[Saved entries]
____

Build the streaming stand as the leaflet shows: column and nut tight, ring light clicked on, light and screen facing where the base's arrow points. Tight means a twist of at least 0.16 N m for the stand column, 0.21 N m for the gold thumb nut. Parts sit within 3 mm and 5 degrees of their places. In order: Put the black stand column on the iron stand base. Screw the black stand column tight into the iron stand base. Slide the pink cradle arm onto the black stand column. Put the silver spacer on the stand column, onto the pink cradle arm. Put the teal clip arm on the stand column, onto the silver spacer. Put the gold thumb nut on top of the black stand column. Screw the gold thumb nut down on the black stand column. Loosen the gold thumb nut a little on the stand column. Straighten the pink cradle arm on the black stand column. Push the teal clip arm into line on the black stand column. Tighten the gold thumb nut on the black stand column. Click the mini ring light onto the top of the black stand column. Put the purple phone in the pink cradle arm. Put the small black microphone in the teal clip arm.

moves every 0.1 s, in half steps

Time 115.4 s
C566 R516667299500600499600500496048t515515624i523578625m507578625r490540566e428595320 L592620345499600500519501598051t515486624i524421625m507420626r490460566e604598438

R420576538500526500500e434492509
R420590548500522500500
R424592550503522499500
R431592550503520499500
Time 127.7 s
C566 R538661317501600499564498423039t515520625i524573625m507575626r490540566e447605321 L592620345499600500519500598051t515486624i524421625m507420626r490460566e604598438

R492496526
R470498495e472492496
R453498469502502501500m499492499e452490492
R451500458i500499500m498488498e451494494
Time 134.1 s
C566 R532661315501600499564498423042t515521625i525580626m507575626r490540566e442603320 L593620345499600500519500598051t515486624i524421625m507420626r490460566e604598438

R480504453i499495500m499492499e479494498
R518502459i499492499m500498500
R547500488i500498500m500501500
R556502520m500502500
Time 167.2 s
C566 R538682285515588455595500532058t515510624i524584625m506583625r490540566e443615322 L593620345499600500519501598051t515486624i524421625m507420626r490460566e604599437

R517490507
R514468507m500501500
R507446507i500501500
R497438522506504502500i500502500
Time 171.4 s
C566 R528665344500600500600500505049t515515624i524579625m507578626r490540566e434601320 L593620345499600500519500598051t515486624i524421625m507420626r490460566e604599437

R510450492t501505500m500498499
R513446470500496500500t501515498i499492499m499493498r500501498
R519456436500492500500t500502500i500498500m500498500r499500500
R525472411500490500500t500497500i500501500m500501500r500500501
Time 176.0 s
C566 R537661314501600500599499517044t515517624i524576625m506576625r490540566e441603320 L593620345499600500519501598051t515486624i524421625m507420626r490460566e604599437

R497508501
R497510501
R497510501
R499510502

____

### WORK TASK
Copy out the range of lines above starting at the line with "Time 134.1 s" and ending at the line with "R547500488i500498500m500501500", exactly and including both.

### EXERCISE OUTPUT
Time 134.1 s
C566 R532661315501600499564498423042t515521625i525580626m507575626r490540566e442603320 L593620345499600500519500598051t515486624i524421625m507420626r490460566e604598438

R480504453i499495500m499492499e479494498
R518502459i499492499m500498500
R547500488i500498500m500501500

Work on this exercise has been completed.